グリーンは特にディフェンス面において、見事な働きを見せた[写真]=Getty Images

 するとカーHCは、ボーガットをベンチに下げ、イグダーラを先発に昇格する決断を下し、スモールボールへと切り替えた。カリー、トンプソン、バーンズ、グリーン、そしてイグダーラで構成されるこのラインナップは、身長こそ最も高くてバーンズの203センチながら、全員がボールハンドリングをこなし、ドライブから3ポイントシュートまでこなすことができるため、速いテンポでゲームを進めることができ、ディフェンスに的を絞らせないオフェンスが可能。ディフェンス面でも、トンプソン、イグダーラ、グリーンを軸にこまめにスイッチすることで、弱点である高さを速さでカバー。

 ウォリアーズは第4戦から3連勝で一気に巻き返し、1975年以来、40年ぶりにチャンピオンとなった。

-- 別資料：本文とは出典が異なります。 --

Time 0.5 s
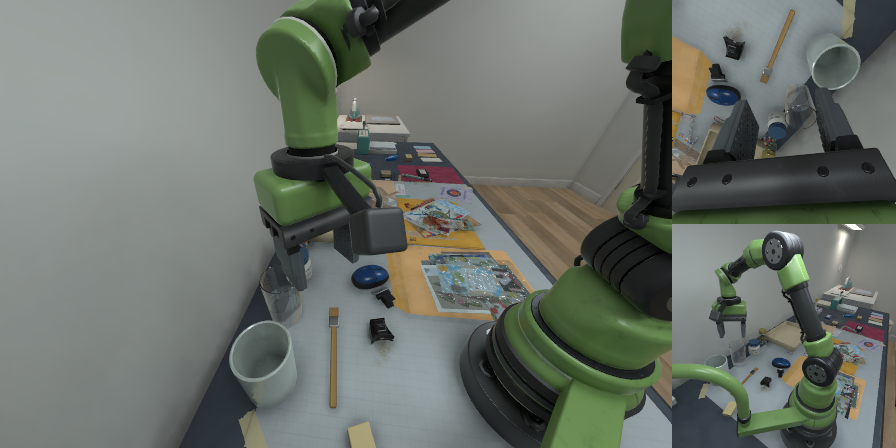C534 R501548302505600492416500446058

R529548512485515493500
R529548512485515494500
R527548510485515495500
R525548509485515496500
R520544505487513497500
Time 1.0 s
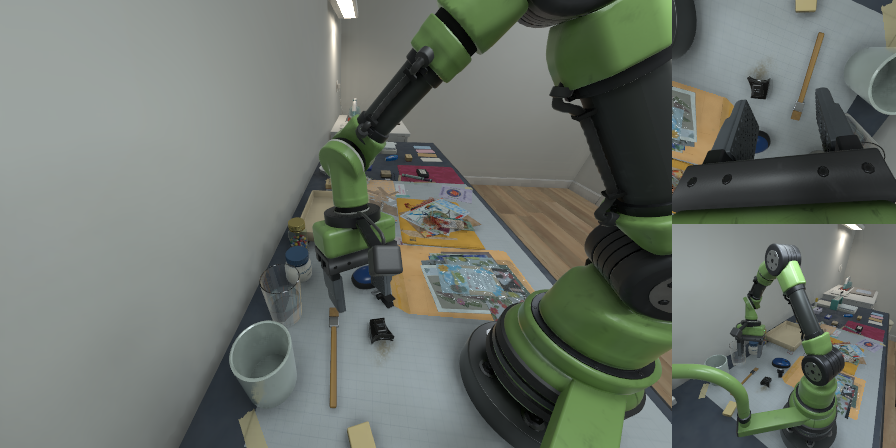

シリーズMVPにはイグダーラが輝いたのだが、リム・プロテクターと化したグリーンの働きも絶賛された。ファウルトラブルに苦しみながらも、得点、リバウンド、アシストなど多方面に渡って存在感を発揮。優勝を決めた第6戦では16得点11リバウンド10アシストのトリプルダブルに加えて3スティールも奪い、自身初となる優勝に花を添えた。